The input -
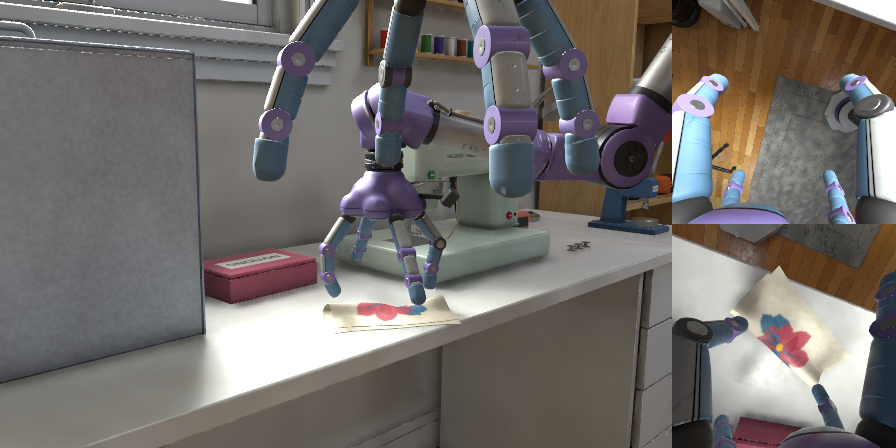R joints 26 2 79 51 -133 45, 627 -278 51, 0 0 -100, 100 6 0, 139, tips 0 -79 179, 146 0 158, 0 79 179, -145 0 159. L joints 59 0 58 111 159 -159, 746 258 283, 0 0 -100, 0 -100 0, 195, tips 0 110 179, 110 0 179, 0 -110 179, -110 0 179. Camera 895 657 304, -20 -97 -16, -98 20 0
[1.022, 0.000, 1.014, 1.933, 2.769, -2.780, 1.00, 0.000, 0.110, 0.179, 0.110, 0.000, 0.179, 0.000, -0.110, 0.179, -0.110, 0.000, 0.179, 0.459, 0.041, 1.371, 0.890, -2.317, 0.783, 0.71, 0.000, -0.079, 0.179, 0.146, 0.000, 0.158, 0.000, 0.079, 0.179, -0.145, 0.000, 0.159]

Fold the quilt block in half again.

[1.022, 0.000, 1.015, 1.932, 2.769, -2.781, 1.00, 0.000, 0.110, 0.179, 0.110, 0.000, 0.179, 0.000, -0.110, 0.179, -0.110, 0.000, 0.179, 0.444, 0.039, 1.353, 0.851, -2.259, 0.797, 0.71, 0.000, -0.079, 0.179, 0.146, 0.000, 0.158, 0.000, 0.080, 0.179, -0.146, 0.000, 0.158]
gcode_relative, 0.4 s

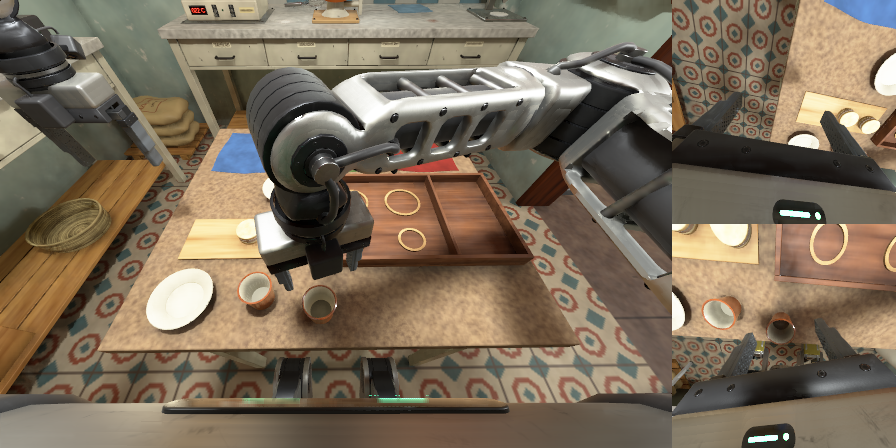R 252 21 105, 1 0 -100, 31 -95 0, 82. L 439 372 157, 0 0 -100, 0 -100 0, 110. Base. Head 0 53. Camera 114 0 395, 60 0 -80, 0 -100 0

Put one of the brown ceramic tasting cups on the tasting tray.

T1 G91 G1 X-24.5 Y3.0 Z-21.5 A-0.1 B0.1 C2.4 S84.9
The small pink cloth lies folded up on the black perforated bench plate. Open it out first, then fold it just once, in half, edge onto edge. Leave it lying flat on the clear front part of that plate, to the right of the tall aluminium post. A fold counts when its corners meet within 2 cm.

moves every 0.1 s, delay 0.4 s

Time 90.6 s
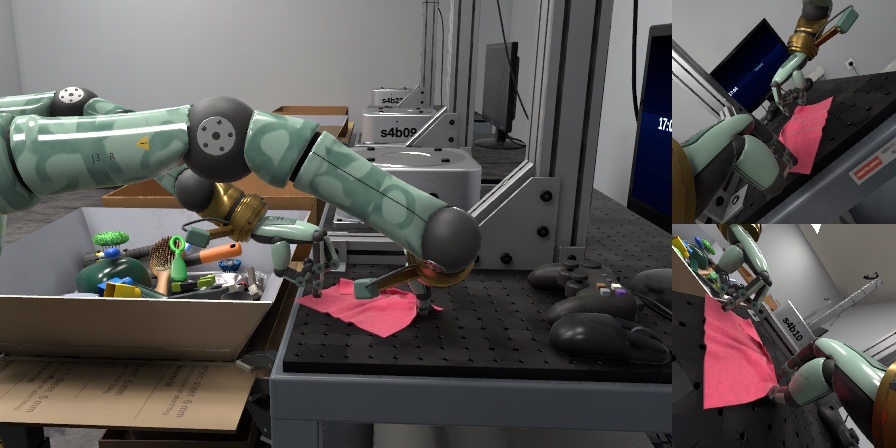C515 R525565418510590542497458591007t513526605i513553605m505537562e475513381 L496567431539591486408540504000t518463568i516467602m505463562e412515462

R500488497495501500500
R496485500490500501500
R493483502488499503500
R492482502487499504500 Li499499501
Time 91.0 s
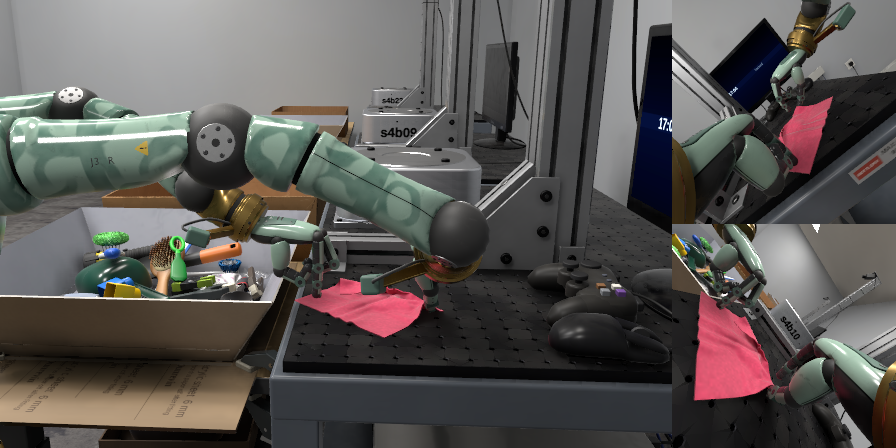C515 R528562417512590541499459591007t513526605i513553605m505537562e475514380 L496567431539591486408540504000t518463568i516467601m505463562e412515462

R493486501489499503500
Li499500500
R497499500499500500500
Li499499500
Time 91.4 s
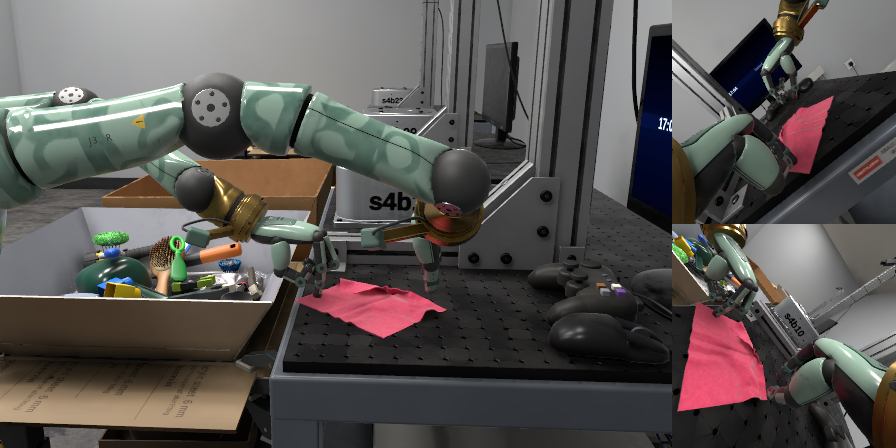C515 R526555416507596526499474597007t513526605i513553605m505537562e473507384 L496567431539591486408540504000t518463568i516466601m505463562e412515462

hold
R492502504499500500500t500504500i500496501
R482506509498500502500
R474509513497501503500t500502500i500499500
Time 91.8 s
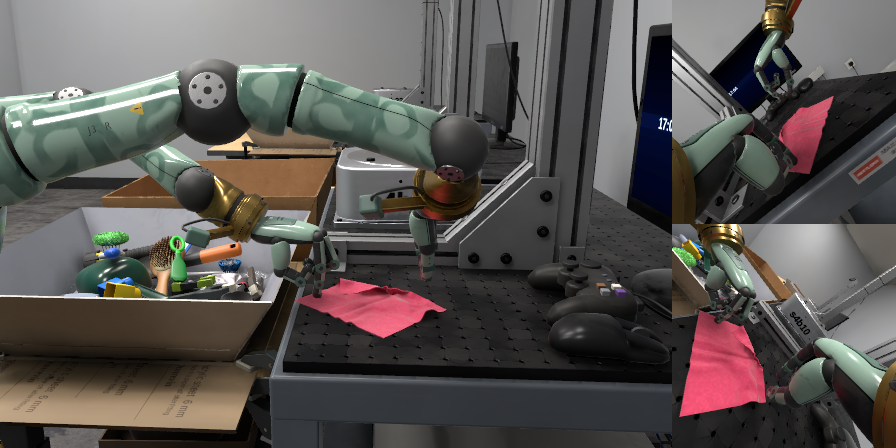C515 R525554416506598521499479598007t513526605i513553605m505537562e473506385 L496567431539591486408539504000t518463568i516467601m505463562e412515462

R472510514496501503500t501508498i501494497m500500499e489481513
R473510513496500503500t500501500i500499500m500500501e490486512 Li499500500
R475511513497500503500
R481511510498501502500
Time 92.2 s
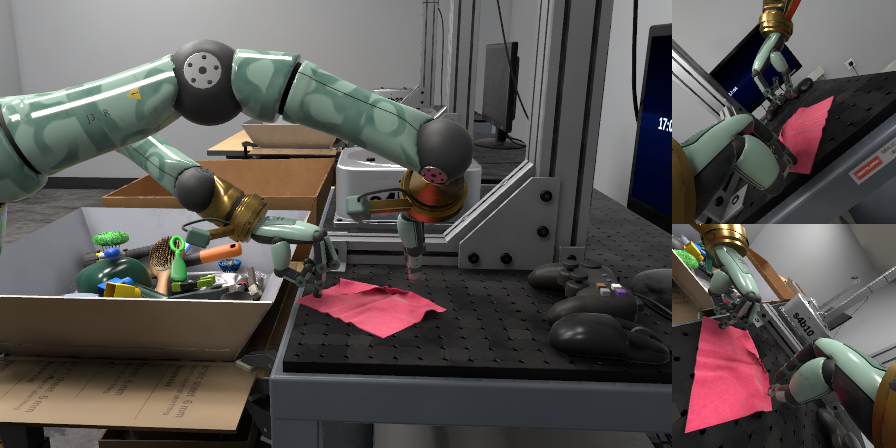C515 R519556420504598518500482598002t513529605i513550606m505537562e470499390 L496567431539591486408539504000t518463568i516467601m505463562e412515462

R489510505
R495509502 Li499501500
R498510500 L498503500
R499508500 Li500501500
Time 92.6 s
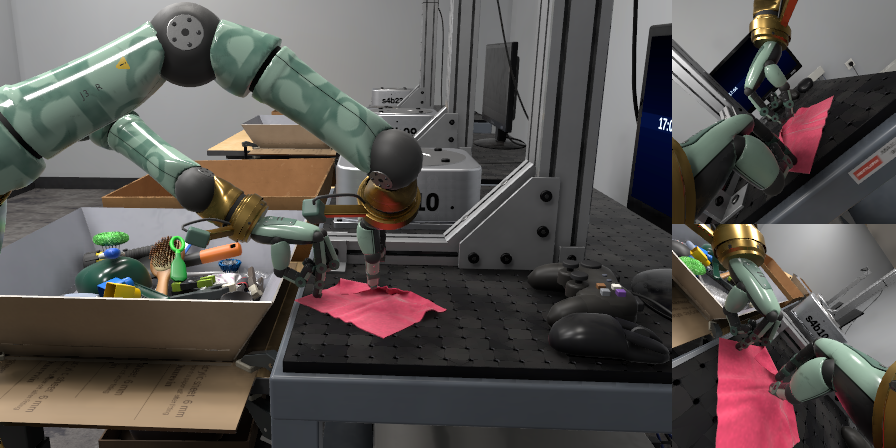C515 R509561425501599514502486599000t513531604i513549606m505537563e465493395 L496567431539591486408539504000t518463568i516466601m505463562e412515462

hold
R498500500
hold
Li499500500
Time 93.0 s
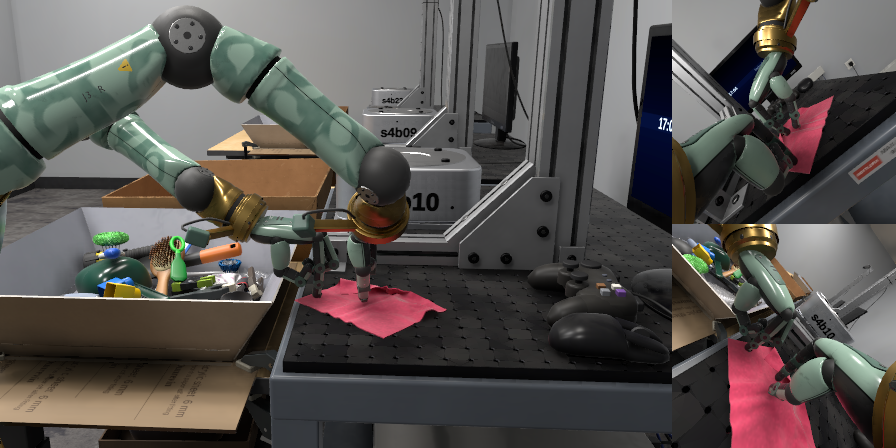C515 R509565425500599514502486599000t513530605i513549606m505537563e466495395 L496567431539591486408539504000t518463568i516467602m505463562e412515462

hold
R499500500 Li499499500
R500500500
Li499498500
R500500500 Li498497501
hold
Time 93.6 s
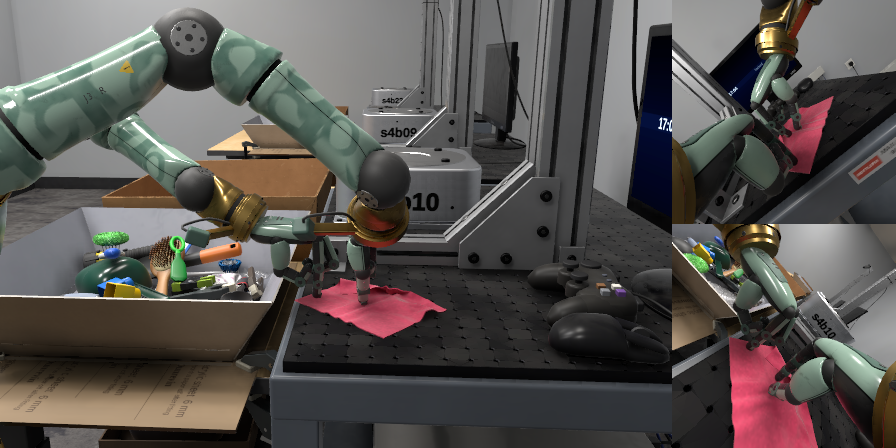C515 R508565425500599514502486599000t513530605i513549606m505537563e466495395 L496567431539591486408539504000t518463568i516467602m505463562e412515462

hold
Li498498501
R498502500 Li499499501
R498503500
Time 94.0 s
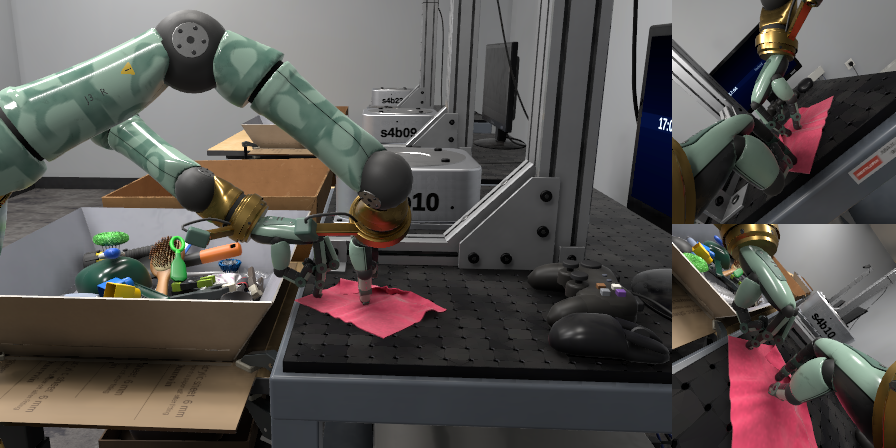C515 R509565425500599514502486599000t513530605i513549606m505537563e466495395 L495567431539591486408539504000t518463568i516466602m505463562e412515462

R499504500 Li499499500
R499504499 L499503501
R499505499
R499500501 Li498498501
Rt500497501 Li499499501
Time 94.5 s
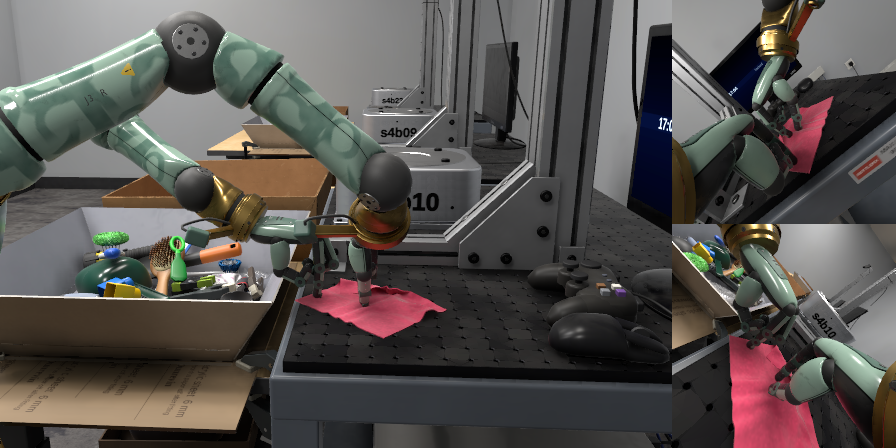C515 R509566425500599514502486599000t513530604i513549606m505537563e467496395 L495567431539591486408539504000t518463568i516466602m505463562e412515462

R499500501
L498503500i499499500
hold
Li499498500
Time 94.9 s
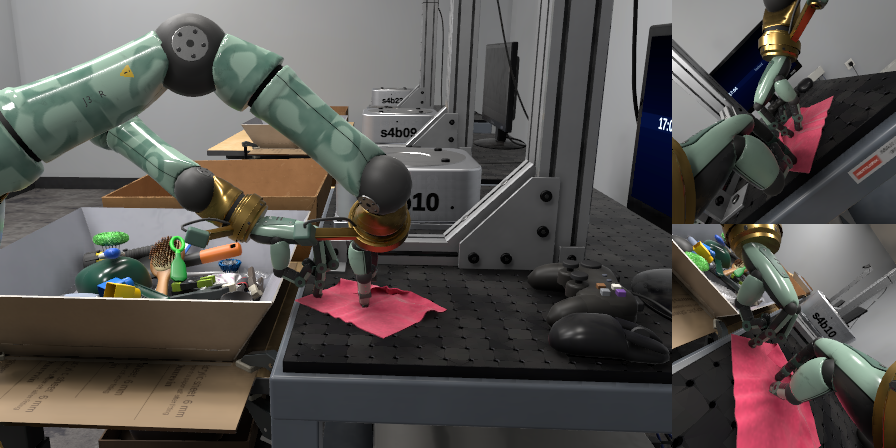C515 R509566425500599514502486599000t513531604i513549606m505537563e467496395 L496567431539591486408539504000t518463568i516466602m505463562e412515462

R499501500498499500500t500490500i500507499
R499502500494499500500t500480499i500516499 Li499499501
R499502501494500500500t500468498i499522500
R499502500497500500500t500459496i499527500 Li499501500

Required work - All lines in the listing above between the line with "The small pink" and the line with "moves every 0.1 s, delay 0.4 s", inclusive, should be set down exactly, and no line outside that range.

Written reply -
The small pink cloth lies folded up on the black perforated bench plate. Open it out first, then fold it just once, in half, edge onto edge. Leave it lying flat on the clear front part of that plate, to the right of the tall aluminium post. A fold counts when its corners meet within 2 cm.

moves every 0.1 s, delay 0.4 s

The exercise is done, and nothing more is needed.